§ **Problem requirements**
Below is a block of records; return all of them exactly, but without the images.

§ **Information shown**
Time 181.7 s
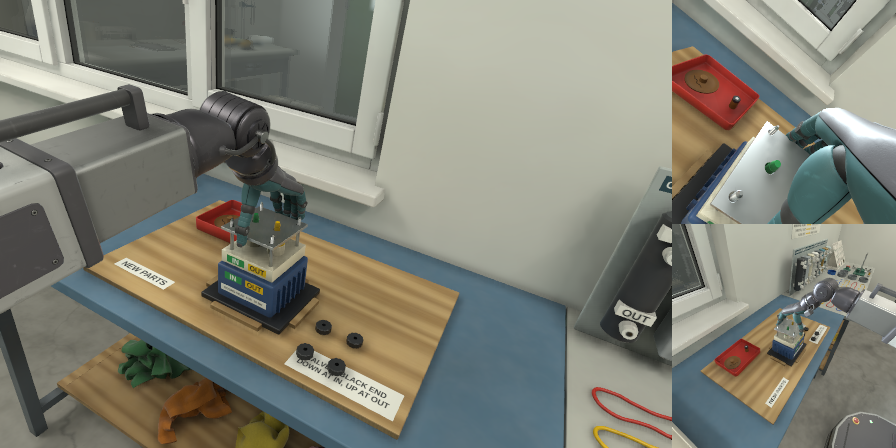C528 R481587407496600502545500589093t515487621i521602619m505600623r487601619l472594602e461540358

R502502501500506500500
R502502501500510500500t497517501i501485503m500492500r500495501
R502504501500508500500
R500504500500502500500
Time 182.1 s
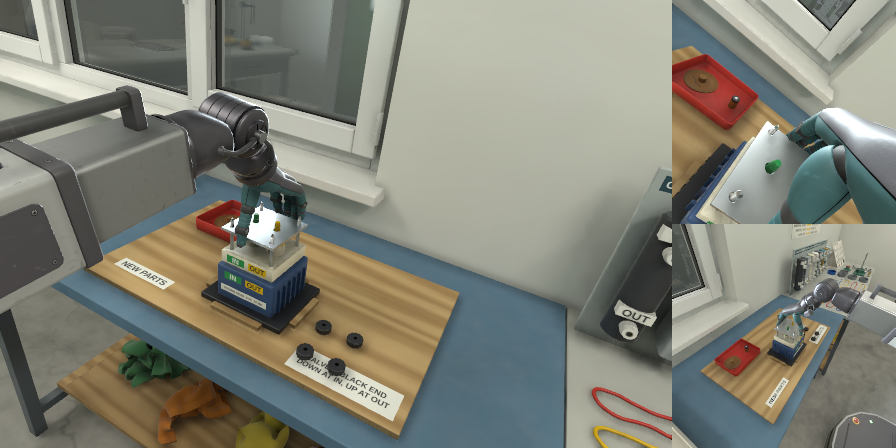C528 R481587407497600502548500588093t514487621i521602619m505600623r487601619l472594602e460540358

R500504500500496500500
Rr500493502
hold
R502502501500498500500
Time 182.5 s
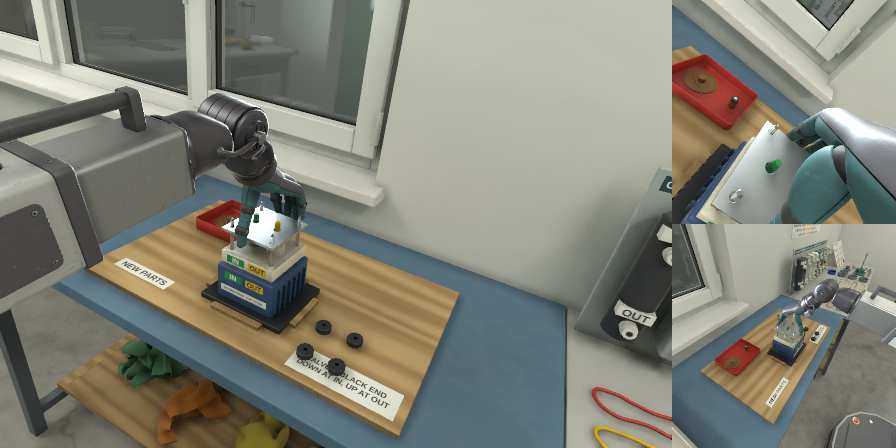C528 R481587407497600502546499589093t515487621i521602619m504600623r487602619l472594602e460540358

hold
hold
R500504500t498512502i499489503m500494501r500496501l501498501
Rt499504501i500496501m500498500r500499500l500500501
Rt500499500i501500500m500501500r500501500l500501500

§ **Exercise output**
Time 181.7 s
C528 R481587407496600502545500589093t515487621i521602619m505600623r487601619l472594602e461540358

R502502501500506500500
R502502501500510500500t497517501i501485503m500492500r500495501
R502504501500508500500
R500504500500502500500
Time 182.1 s
C528 R481587407497600502548500588093t514487621i521602619m505600623r487601619l472594602e460540358

R500504500500496500500
Rr500493502
hold
R502502501500498500500
Time 182.5 s
C528 R481587407497600502546499589093t515487621i521602619m504600623r487602619l472594602e460540358

hold
hold
R500504500t498512502i499489503m500494501r500496501l501498501
Rt499504501i500496501m500498500r500499500l500500501
Rt500499500i501500500m500501500r500501500l500501500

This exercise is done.